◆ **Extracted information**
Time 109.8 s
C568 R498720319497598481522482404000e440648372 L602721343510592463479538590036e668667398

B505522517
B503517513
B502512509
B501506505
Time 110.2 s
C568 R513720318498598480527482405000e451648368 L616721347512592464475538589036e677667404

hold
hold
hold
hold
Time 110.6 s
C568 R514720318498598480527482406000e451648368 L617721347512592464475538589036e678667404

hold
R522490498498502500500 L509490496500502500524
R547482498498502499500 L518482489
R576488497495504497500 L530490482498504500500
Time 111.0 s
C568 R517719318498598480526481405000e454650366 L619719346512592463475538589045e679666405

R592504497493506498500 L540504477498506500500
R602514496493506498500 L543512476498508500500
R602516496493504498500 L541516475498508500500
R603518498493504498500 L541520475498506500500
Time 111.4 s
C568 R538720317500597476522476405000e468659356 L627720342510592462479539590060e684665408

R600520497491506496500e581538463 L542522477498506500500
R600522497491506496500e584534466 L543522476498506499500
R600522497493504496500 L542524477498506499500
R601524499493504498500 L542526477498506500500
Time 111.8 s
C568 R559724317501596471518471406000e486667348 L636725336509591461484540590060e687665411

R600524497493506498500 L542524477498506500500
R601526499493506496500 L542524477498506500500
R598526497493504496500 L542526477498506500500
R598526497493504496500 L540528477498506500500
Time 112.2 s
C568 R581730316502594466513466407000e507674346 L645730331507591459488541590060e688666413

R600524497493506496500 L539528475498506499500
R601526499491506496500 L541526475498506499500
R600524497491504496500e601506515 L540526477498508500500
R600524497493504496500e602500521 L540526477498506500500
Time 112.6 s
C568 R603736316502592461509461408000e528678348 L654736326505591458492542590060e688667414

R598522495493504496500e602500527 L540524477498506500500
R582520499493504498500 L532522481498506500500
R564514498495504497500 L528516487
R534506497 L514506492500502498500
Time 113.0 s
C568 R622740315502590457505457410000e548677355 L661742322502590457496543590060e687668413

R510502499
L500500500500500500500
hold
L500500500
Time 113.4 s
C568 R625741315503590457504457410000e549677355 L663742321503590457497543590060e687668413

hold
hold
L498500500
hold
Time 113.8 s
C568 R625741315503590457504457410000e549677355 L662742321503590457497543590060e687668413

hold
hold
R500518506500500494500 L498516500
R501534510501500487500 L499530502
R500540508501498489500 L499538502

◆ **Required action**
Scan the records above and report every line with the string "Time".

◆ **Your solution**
Time 109.8 s
Time 110.2 s
Time 110.6 s
Time 111.0 s
Time 111.4 s
Time 111.8 s
Time 112.2 s
Time 112.6 s
Time 113.0 s
Time 113.4 s
Time 113.8 s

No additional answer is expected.